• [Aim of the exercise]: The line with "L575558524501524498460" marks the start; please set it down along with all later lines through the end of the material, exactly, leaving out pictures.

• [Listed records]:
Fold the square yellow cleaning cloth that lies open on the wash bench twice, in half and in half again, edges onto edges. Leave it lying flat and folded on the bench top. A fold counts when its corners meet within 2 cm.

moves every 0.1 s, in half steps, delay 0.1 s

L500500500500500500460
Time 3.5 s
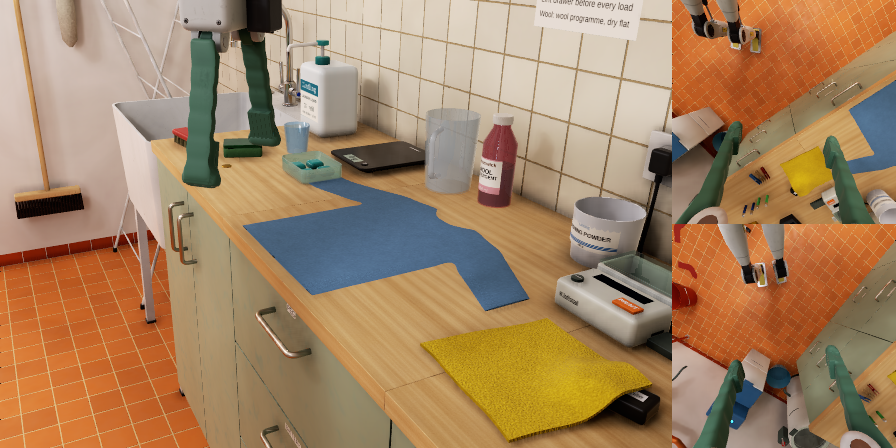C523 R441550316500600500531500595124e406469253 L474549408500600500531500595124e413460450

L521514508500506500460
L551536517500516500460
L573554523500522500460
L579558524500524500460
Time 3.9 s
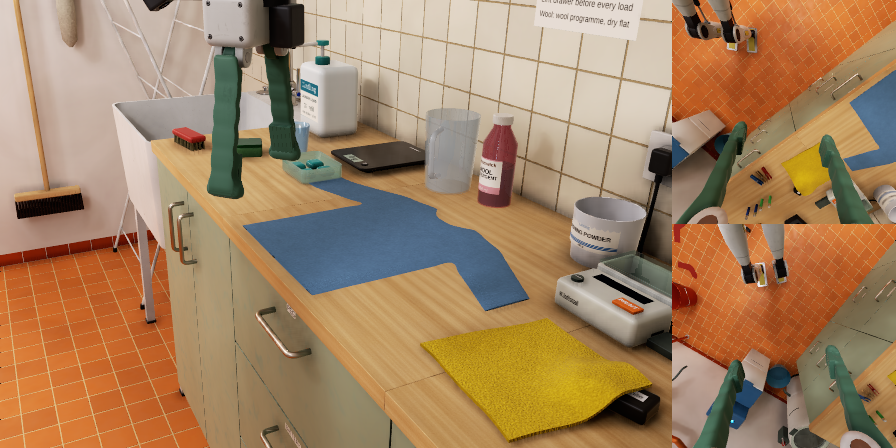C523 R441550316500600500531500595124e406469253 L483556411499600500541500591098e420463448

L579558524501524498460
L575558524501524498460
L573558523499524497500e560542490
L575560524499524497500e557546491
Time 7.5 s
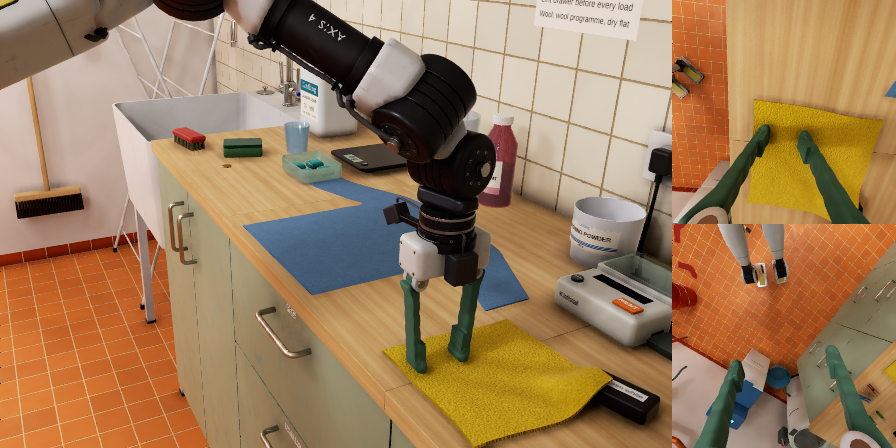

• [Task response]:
L575558524501524498460
L573558523499524497500e560542490
L575560524499524497500e557546491
Time 7.5 s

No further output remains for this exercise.